Макробертс принимается за мою голову: надавливает пальцами на лоб и основание черепа, массирует заушную область. У меня нет серьезных соматических заболеваний, но Макробертс диагностирует страх. Она сообщает, что он пузырится в груди. Вы, мол, боитесь, что если дадите слабину, то все развалится. Это отчасти верно, я работающая мать, и мне приходится делать много дел сразу. Я бы назвала это стрессом, но Макробертс говорит, что дело в страхе, который проистекает из того, что в детстве я не получала безусловной любви.

Она осведомляется, замужем ли я. Нет, отвечаю, но живу с мужчиной. Я не упоминаю детей, потому что она не спрашивает, и если Макробертс действительно видит мою ауру, то похоже, что та не открывает ей эту важную часть моей идентичности (впоследствии она говорит, что не рассчитывает увидеть детей, «если только проблема, требующая лечения, заключена не в них»).

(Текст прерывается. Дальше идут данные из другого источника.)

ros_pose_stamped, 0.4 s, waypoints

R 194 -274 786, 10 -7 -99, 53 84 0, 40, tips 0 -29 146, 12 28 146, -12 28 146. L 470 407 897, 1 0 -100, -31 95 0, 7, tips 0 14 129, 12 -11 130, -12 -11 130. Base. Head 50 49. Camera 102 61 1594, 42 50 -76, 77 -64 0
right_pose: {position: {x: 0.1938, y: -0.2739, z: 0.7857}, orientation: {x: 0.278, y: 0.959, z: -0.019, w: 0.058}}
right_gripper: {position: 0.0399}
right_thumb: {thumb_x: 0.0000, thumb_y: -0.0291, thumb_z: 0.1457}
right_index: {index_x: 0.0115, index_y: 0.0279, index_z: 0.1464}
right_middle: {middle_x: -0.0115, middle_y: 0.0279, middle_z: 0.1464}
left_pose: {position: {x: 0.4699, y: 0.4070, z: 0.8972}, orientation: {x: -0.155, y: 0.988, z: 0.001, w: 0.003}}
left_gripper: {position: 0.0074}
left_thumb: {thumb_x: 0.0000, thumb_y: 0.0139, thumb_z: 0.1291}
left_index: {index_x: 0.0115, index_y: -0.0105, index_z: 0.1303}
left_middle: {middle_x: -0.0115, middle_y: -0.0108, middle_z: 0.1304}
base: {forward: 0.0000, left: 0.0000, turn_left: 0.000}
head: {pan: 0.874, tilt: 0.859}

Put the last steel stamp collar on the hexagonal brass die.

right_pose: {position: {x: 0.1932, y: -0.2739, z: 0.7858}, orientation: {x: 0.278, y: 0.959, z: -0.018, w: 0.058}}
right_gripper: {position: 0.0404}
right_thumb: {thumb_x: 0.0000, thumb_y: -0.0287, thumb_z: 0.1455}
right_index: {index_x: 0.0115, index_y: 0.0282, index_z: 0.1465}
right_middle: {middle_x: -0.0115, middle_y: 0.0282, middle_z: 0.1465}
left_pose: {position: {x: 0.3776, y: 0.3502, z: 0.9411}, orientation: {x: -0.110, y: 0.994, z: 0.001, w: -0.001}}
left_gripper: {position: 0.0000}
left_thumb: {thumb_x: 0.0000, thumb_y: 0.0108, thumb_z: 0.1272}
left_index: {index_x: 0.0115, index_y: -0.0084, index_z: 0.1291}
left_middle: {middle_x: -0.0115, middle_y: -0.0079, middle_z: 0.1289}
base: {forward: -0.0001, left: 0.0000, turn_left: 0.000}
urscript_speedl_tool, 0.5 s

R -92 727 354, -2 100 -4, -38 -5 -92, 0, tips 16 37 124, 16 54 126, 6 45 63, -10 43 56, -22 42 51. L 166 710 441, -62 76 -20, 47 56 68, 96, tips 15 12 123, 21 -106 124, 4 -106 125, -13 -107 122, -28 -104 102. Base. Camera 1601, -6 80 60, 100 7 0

Она предупреждает, что мои отношения тоже серьезно отягощены и нужно принять решение. Очевидно, я повторяю ошибки прошлого и заслуживаю быть с тем, кто меня любит, – не важно, кто это будет. Я благополучная мать двоих детей, но она, похоже, принимает меня за особу, которая тщетно ждет предложения от никчемного дружка.